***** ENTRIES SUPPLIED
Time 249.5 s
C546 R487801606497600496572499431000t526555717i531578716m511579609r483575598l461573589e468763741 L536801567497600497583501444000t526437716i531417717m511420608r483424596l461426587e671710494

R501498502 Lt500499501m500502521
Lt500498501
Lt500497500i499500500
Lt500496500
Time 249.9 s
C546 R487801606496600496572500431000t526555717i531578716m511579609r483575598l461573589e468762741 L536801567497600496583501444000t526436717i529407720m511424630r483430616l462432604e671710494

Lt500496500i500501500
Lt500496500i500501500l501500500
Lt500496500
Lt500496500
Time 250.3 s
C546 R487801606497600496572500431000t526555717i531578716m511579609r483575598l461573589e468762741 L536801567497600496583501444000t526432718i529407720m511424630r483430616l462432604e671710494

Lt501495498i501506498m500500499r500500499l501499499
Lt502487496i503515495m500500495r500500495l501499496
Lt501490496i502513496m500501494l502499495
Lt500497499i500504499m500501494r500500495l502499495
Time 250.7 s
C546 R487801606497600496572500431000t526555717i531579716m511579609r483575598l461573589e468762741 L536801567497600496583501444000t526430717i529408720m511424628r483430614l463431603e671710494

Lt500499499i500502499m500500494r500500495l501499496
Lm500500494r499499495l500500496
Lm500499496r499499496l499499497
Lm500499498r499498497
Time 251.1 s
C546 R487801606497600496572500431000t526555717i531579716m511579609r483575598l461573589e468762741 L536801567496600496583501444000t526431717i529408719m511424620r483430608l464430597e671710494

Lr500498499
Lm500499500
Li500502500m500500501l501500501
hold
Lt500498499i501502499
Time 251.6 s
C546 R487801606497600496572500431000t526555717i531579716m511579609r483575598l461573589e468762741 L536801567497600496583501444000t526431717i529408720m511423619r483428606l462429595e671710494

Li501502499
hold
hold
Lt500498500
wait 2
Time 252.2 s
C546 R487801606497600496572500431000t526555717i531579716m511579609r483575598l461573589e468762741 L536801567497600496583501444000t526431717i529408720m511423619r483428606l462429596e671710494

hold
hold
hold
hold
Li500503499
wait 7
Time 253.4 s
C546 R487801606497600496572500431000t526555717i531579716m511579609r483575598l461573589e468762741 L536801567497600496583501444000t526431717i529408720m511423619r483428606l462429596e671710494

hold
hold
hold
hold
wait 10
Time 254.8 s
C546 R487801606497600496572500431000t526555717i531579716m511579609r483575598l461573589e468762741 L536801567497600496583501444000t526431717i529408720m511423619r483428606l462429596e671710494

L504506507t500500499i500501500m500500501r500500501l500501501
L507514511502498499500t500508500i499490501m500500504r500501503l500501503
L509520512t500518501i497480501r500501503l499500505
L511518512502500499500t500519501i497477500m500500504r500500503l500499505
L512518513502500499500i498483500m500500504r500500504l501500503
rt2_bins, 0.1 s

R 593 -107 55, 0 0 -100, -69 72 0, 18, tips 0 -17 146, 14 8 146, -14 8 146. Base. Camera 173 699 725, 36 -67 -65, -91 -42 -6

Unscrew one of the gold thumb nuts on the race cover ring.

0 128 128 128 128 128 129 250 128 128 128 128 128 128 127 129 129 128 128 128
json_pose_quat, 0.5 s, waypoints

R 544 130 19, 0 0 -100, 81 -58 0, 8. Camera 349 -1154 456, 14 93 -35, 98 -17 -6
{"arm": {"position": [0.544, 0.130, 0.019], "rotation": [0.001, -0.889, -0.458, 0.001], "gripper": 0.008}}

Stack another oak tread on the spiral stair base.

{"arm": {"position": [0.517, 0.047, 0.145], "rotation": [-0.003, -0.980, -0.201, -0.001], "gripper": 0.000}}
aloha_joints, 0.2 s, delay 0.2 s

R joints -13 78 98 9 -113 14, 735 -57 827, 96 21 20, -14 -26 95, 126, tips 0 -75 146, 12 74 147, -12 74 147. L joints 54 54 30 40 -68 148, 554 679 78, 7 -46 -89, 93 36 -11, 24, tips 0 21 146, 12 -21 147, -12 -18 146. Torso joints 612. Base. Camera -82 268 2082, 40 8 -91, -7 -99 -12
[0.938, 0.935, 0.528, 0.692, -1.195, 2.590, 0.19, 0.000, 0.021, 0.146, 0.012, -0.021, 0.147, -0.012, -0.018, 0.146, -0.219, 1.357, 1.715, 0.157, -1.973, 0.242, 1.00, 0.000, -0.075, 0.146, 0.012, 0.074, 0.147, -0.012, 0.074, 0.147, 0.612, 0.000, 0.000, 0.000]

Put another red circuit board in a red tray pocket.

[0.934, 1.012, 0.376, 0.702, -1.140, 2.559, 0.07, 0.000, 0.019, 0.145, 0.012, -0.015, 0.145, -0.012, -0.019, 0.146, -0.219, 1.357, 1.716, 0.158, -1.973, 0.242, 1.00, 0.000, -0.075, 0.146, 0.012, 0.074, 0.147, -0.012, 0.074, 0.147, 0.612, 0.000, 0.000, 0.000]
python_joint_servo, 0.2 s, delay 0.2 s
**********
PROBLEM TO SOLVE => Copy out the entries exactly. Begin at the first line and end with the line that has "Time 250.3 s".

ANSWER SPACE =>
Time 249.5 s
C546 R487801606497600496572499431000t526555717i531578716m511579609r483575598l461573589e468763741 L536801567497600497583501444000t526437716i531417717m511420608r483424596l461426587e671710494

R501498502 Lt500499501m500502521
Lt500498501
Lt500497500i499500500
Lt500496500
Time 249.9 s
C546 R487801606496600496572500431000t526555717i531578716m511579609r483575598l461573589e468762741 L536801567497600496583501444000t526436717i529407720m511424630r483430616l462432604e671710494

Lt500496500i500501500
Lt500496500i500501500l501500500
Lt500496500
Lt500496500
Time 250.3 s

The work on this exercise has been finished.